Tomorrow is the 1st of July, moving-day in the province of Québec: most apartments are rented on one-year leases, running from 1st July to 30th June, so everyone moves on the same day.
This system has many flaws.
- It is difficult to move (or to find an apartment) at any other time of year, and this will become even more difficult if landlords obtain the right to control sub-leasing.
- Rental vans are unobtainable, and – if you are lucky – excessively over-priced .
- Stairways get blocked, sidewalks are piled high with boxes and discarded furniture, etc…

Source: http://blog.fagstein.com/2008/07/02/the-day-after-moving-day/

source: https://en.wikipedia.org/wiki/Moving_Day_%28Quebec%29#/media/File:Demenagement_quebec1.jpg
Insufficient housing, rising rents, homelessness and overcrowding
However, the biggest problem is that there are simply not enough houses or apartments in Montreal to house everyone decently. Notwithstanding Prime Minister Legault’s statements, many Quebecers will be homeless, far more than will be apparent tomorrow evening.
Indeed, whilst it is expected that maybe 5 or 600 households will be homeless because they can’t find an affordable place to move to, far more people will be either underhoused, (living in low quality or overcrowded spaces) or paying a large proportion of their income as rent (1)
As rents rise, and as incomes stagnate, the only way to afford an apartment is to crowd more income-earners in or to live without disposable income (or both).
The (good?) politics of housing shortages
Québec’s government is downplaying – or simply ignoring – the housing crisis, with the housing minister (herself a landlord) even being compared to Marie-Antoinette. Despite the outcry, this may be good politics.
Indeed, a house (or apartment) is both shelter and asset.
The housing crisis is a shelter crisis. People cannot find decent homes, and the living conditions of many lower- and middle- income people are deteriorating.
However, the housing crisis is an asset boom. For over 60% of Quebecers (about 38% of Quebecers are renters), the housing crisis leads to an increase in wealth.
From a political perspective, a party that appeals to aspiring middle-classes and property-owners has a vested interest in ensuring real-estate prices remain high. After all, most of their electorate, who are property-owners even if they are not landlords, believe that they benefit from the crisis (which they do in a rather immediate and limited way).
Furthermore, solving the housing crisis will require government intervention (i.e. building social and affordable housing; tenant protections), which implies raising taxes, government spending, and some regulation.
But it has become folk-wisdom that taxes are bad and that government intervention is inefficient.
The long shadow of Thatcher and Reagan
None of this is new: Margaret Thatcher, in the early 1980s, touted the ‘property owning democracy’. Housing shortages are foundational to the neo-liberal politics that have shaped folk-wisdom over the last 40 years, and are “the logical, predictable and expected consequence of our collective decisions in terms of housing”(2).
This folk-wisdom is the hallmark not only Prime Minister Legault’s view of the world, but of much current global politics (under the guise of ‘common-sense‘).
This is why calls for more building, for rent control, for more tenant protection are calls for band-aids. Band-aids are important first-aid solutions (so I am not downplaying their immediate importance), but cannot solve structural or underlying issues.
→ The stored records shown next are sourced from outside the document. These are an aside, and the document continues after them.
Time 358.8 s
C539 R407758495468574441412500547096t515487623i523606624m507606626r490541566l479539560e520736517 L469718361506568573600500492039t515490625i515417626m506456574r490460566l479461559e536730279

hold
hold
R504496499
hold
More building (without a focus on units for lower-income people), rent control (without ensuring building upkeep), tenant protection (without enough affordable apartments), and housing for all (without ensuring decent incomes for all) will not fundamentally solve the crisis – although all can contribute to taking the edge off.
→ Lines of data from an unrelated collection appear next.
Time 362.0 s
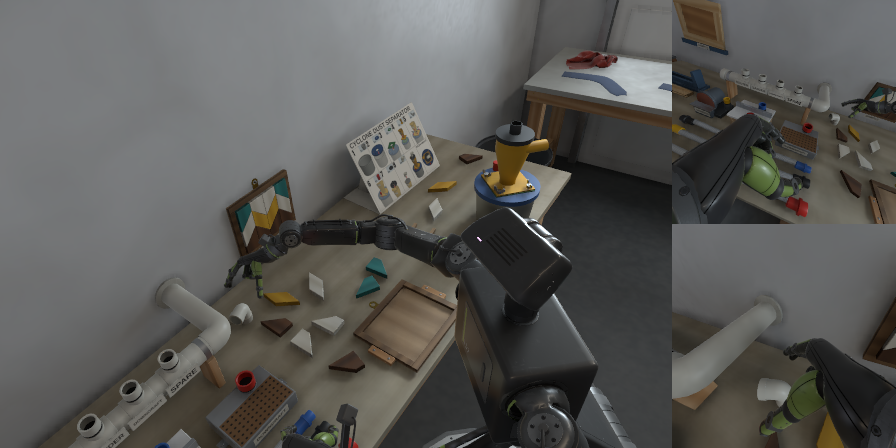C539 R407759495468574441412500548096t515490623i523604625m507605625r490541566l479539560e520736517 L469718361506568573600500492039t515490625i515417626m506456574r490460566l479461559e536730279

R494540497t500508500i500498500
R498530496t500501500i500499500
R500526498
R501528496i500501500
The housing crisis is a symptom of wider problems touching how we understand the role of government, the way wages are set, and the sources and nature of wealth (which encompasses resources, social connections and the natural world as well as human artefacts) .
We are nowhere near addressing these issues.
1 for an up-to-date report on the housing situation in Québec see “Crise du logement : un marché locatif en manque d’encadrement” 29th June 2023, by Julia Posca and Guillaume Hébert
2 The Vivre en Ville report ‘Portes Ouvertes’ (August 2022, by Adam Mongrain, Leila Ghaffari and Gabriel Cote) looks at some of the underlying issues and suggests ways forward, the key being that there is no single solution to the hiousing crisis, which is complex and needs to be tackled on multiple fronts.